The T1 mapping‐derived myocardial ECV was calculated using the following formula: ECV (%)=(1−hematocrit) × (ΔR1 in myocardium) / (ΔR1 in the left ventricle) × 100. The calculated ECV values for the septal segment were assessed, which is recommended as a reproducible standard evaluation method for diffuse heart disease. 17 The 2 reviewers (M.K. and S.O.) were always blinded to the patient’s clinical history and data to minimize bias.
Biomarker and Imaging Analysis
Serum hs‐cTnT levels (normal cutoff value 0.014 pg/mL) were measured at diagnosis using the Elecsys 2010 Troponin T hs kit (Roche Diagnostics, Indianapolis, IN). Plasma BNP levels (normal cutoff value 18.4 pg/mL) were measured using the MI02 Shionogi BNP kit (Abbott Japan, Matsudo, Japan). The glomerular filtration rate was calculated using the Modification of Diet in Renal Disease Study equation, level‐modified for Japanese people.
Echocardiographic Analysis
Echocardiography was performed using commercially available ultrasound equipment, including a Vivid E95 or 7 (GE Vingmed, Horten, Norway), Aplio 500 (Toshiba, Tokyo, Japan), or Epiq 7G (Philips, Bothell, WA). Cardiac chamber size and wall thickness were measured in the transthoracic view. The left ventricular ejection fraction (LVEF) was calculated using the modified Simpson’s method. Two‐dimensional strain analysis was performed using a vendor‐independent software program (2D Strain Analysis; TOMTEC Imaging Systems, Unterschleissheim, Germany). The left ventricular (LV) GLS was calculated as the average longitudinal strain of 16 segments of the LV, in accordance with the American Society for Echocardiography guideline. 18
Quantitative Evaluation of Cardiac Amyloid Load
The cardiac amyloid load in myocardium biopsy specimens obtained from the right ventricular septum was quantitatively evaluated using ImageJ version 1.52a (National Institutes of Health, Bethesda, MD).
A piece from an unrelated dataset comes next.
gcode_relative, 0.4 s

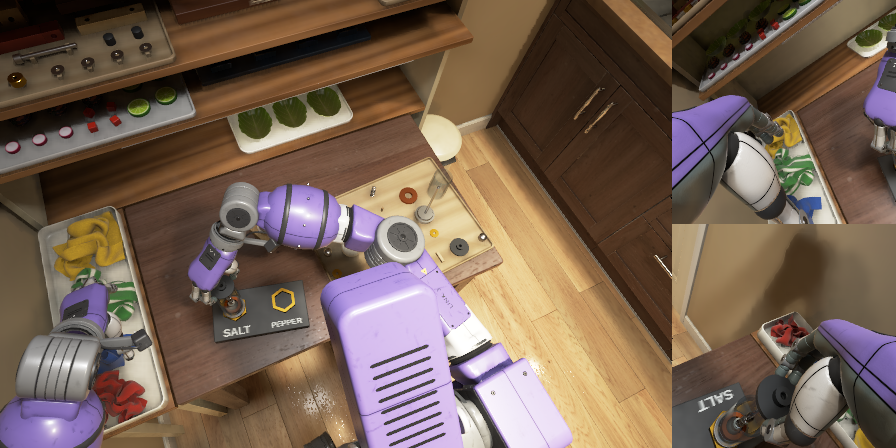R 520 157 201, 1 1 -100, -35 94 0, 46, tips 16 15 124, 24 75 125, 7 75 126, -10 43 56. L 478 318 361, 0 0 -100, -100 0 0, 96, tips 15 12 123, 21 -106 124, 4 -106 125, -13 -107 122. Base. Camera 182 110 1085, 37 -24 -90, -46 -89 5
The amyloid deposition area (observed by Congo red staining) and the total myocardium area were evaluated by adjusting the color threshold. The cardiac amyloid load was calculated as follows: cardiac amyloid load (%)=(amyloid deposition area / total myocardium area)×100 (Figure 1). The reviewers (M.M. and S.T.) were always blinded to the patients’ clinical data.
Figure 1. Calculation of cardiac amyloid load.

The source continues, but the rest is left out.